Read ahead/read behind (for PCRE only: grep -P)
| Symbol | Explanation | Example of use |
|---|---|---|
(?=pattern) | Positive lookahead | foo(?=bar) → “foo” in “foobar” |
(?!pattern) | Negative lookahead | foo(?!bar) → “foo” without trailing “bar” |
(?<=pattern) | Positive lookbehind | (?<=foo)bar → “bar” in “foobar” |
(?<!pattern) | Negative lookbehind | (?<!foo)bar → “bar” without “foo” in front |
Other special syntax (PCRE)
| Symbol | Explanation | Example of use |
|---|---|---|
(?:pattern) | Non-capturing group | (?:abc)+ → One or more repetitions of “abc” |
(?i) | Case insensitive | (?i)abc → ABC, abc, Abc, etc. |
sed replacement command flags
The following flags can be used with the sed replacement command s/検索/置換/フラグ.
| Flag | Description | Example |
|---|---|---|
g | Replace all matches in each line | sed 's/old/new/g' |
p | Output replaced line | sed -n 's/old/new/p' |
i or I | Ignore case | sed 's/old/new/gi' |
数字 | Replace only nth match | sed 's/old/new/2' (Second only) |
w ファイル | Write replaced line to file | sed 's/old/new/w out.txt' |
It is possible to combine them in the form likesed 's/old/new/gp'.
sed command options
| Options | Description | Example of use | |
|---|---|---|---|
| ___MASK_CODE_3 14___ | Script specification (multiple specifications are possible) | sed -e 's/a/b/' -e 's/c/d/' | |
-i | Edit the file directly (GNU or -r | Use extended regular expressions | sed -E 's/(abc)+/XYZ/g' |
Differences in regular expressions for different Linux tools
| Tool | Regular expression type | Options | Notes |
|---|---|---|---|
grep | Basic Regular Expressions (BRE) | Default | +, ?, {}, ` |
grep -E / egrep | Extended Regular Expressions (ERE) | -E | +, ?, {}, ` |
grep -P | Perl Compatible Regular Expressions (PCRE) | -P | \d, \w, \s, Read ahead, look behind, etc. can be used (experimental function) ` |
sed -E | Extended Regular Expressions (ERE) | -E or -r | +, ?, {}, ` |
awk | Extended Regular Expression (ERE) | Default | AWK-specific syntax and limitations |
perl | Perl Compatible Regular Expressions (PCRE) | Default | The most powerful and versatile |
注意点
1. Difference between basic regular expressions (BRE) and extended regular expressions (ERE)
In basic regular expressions, metacharacters such as +, ?, |, (), {} need to be escaped with a backslash when using them, but in extended regular expressions they can be used directly.
# BRE (基本正規表現)
grep 'a\{5\}' file.txt # aaaaa にマッチ
grep 'aa\+' file.txt # aa, aaa, aaaa... にマッチ(GNU拡張)
# ERE (拡張正規表現)
grep -E 'a{5}' file.txt # aaaaa にマッチ
grep -E 'aa+' file.txt # aa, aaa, aaaa... にマッチ
2. Utilization of PCRE (Perl Interchange Regular Expression)

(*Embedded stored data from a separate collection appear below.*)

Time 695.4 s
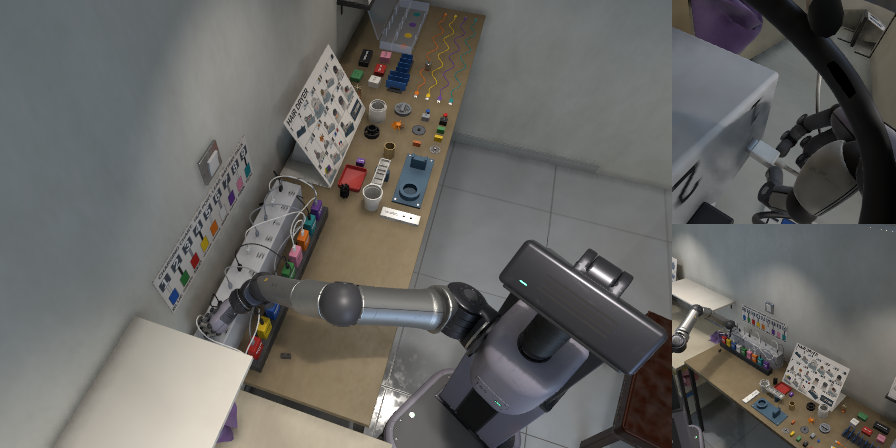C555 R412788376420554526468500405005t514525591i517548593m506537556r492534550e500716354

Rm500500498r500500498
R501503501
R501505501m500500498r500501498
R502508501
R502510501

In GNU grep, PCRE can be used with the -P option, and shorthand character classes such as \d, \w, \s and lookahead/lookbehind functions are available. However, grep -P is an experimental feature and may not be supported in all environments.
# PCRE使用例
grep -P '\d{3}-\d{4}' file.txt # 123-4567 のような電話番号
grep -P '\w+@\w+\.\w+' file.txt # メールアドレス
3. sed basics and extended regular expressions
Sed allows extended regular expressions to be enabled using the -E option (in some environments -r).
# BRE
sed 's/\(abc\)\+/XYZ/g' file.txt
# ERE
sed -E 's/(abc)+/XYZ/g' file.txt
Practical example
Search with grep
# 基本的な検索
grep 'error' log.txt
# 拡張正規表現で複数パターン
grep -E 'error|warning|fatal' log.txt
# 行番号付きで表示
grep -n 'error' log.txt
# 大文字小文字を区別しない
grep -i 'error' log.txt
# PCRE で数字のみの行
grep -P '^\d+$' file.txt
Replacement with sed
# 基本的な置換
sed 's/old/new/' file.txt
# すべて置換
sed 's/old/new/g' file.txt
# ファイルを直接編集
sed -i 's/old/new/g' file.txt
# 拡張正規表現を使用
sed -E 's/([0-9]{4})-([0-9]{2})-([0-9]{2})/\3\/\2\/\1/g' file.txt
まとめ
Please note that Basic Regular Expressions (BRE) and Extended Regular Expressions (ERE) escape special characters differently, and that Unicode-related features are not supported by all tools, and are primarily available only in tools that use Perl Compatible Regular Expressions (PCRE).
Furthermore, supported functions may vary depending on the Linux distribution and tool version used, so it is ultimately important to use regular expressions that suit your environment.
I tend to forget things that I don’t use often, and it often takes time to find them, so I keep them as notes.